The discovery of the structure of DNA led to the idea that genomes are merely a series of DNA sequences, or genes, that code for proteins. Yet a paradox soon emerged: some relatively simple creatures turned out to have much larger genomes than more complex ones. Why would they need more genes?
What does DNA code for? Genetic traits and proteins. So do simple creatures need larger DNA structures? They don't. It rapidly became clear that in animals and plants, most DNA does not code for proteins. Early in studies of the Genome. 98 per cent of our DNA is of the non-coding variety. But even back in the 1970s it was obvious that not all non-coding DNA is junk. There is a certain kind of regulatory DNA. Certain sequences for which certain proteins bind can boost or block the expression of genes nearby. Such DNA is important.
This feature has been discovered over the years. Tiny bits of non-coding DNA have turned out to have a regulatory role or some other function. It was believed until recently that such sequences were only a small-part of non-coding DNA. Only in the past decade, as the genomes of more and more species have been sequenced and compared, has the bigger picture begun to emerge.
Conservation of Genes
Even though it is 450 million years since the ancestors of pufferfish and humans parted ways, everyone expected that we would still share many of the same genes - as proved to be the case. Most of the protein-coding DNA in different vertebrates is very similar or "conserved". The surprise was that even more of the non-coding DNA is conserved, too. Why did this occur?

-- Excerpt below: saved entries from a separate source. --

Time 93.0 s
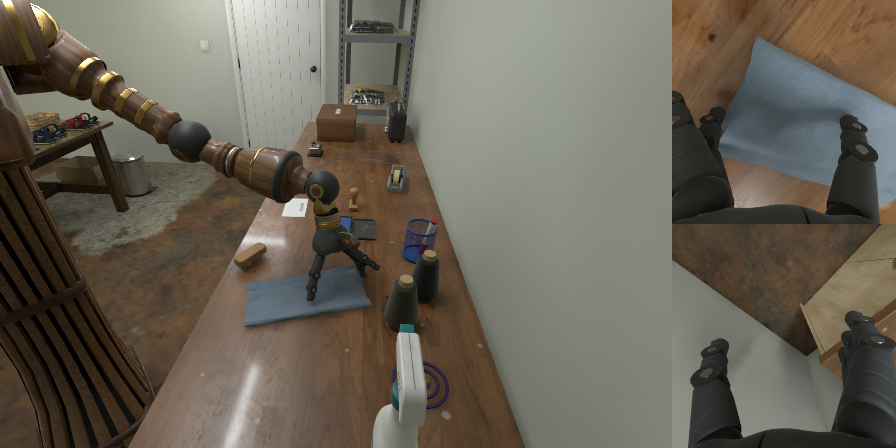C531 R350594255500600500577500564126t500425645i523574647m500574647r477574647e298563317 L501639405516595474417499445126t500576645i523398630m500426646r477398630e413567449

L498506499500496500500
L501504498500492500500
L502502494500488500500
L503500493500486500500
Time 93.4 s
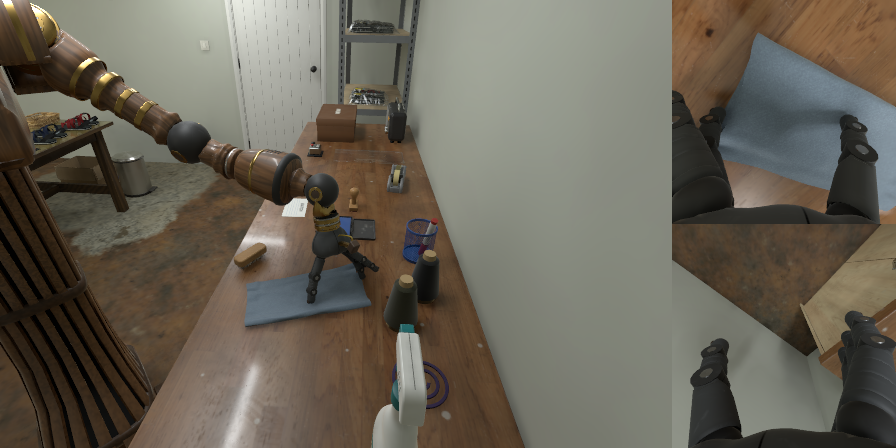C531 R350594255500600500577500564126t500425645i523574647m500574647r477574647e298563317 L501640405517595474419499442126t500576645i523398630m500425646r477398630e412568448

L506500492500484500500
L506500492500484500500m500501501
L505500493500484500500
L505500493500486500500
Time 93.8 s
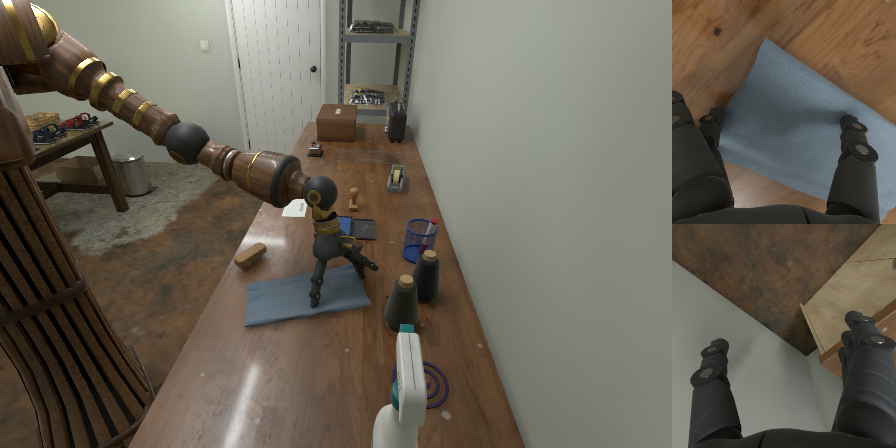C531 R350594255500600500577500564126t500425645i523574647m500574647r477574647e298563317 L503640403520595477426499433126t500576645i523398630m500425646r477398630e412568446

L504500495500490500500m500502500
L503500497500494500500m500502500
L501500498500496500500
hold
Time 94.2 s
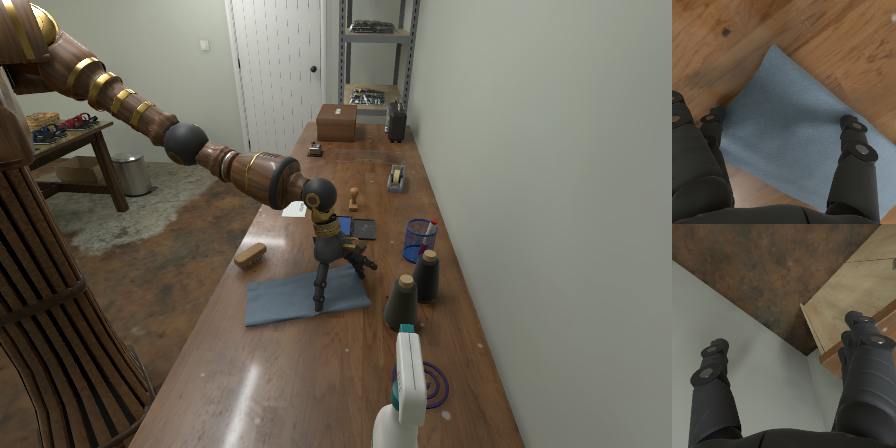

DNA is constantly mutating due to copying mistakes and damage from chemicals and radiation. Specific sequences will be conserved only if natural selection weeds out any offspring with changes in these sequences. This will happen only if the changes are harmful, so researchers are convinced that all the conserved non-coding DNA must do something important. Why else would evolution hang on to it?
Those regions really challenge our understanding of biology. Biologists trying to find out what conserved non-coding DNA does, so scientists recently added extra copies of some of these sequences to mice. It's like taking a few extra pages and stapling them into a book.
Copies of the "ultra-conserved" sequences that are almost exactly the same, base for base, in the mouse, rat and human. Nearly half of the sequences the team tested boosted gene expression in specific tissues, especially genes involved in nervous system development, the team reported last year.
This suggests that much of the conserved non-coding DNA is needed to make a brain cell, say, different from a skin cell. However, conserved DNA still accounts for only a tiny proportion of the genome. Even counting the 1.2 per cent of coding DNA, the human sequences found in other mammals add up to just 5 per cent. What's the other 95 per cent for?
One possibility is that some of the DNA whose sequence is not conserved might be conserved in a different sense. Regulatory sequences are essentially binding sites for proteins, so what matters is their three-dimensional structure. And while the conventional view is that the 3D structure of DNA is closely related to its sequence, scientists have found evidence that some regulatory regions share similar structures even though their sequences are different. Looked at this way, the total amount of conserved DNA could be much higher.
The RNA transcription factor
Another line of evidence suggesting that some non-conserved DNA has a function comes from looking at which DNA sequences get transcribed into RNA. It used to be thought that, with a few exceptions, most RNAs were produced as the first step in making proteins.
Protein-coding genes contain vast stretches of non-coding DNA called introns, which make up a quarter of our genome. These introns are transcribed into RNA but immediately edited out of the "raw" RNA. The resulting "processed" RNAs represent just 2 per cent of the genome.
A few years ago, however, scientists showed that far more than 2 per cent of the genome gets transcribed into RNA. The latest estimates are that 85 to 97 per cent of the entire genome is transcribed into raw RNA, resulting in processed RNAs representing 18 per cent of the genome.
Clearly, most of this RNA is non-coding, or ncRNA. So what is it for? While some of the very small ncRNAs have a big role in the control of gene expression most ncRNA remains mysterious.